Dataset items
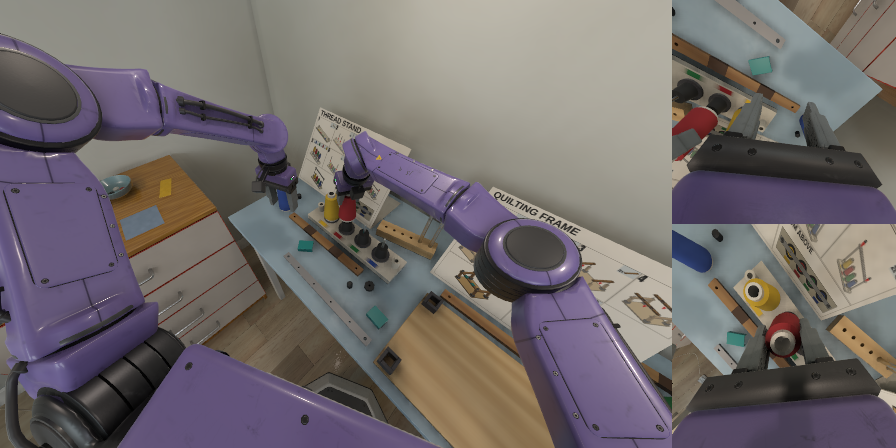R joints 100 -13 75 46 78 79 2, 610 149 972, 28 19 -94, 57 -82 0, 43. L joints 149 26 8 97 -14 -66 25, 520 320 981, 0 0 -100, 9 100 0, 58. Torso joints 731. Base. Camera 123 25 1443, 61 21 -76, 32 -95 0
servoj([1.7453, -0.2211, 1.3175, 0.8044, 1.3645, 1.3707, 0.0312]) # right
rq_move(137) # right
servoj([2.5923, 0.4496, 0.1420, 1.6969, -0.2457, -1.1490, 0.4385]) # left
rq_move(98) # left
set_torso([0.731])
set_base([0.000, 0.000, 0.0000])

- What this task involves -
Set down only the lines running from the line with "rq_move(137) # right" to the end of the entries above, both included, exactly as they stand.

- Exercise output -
rq_move(137) # right
servoj([2.5923, 0.4496, 0.1420, 1.6969, -0.2457, -1.1490, 0.4385]) # left
rq_move(98) # left
set_torso([0.731])
set_base([0.000, 0.000, 0.0000])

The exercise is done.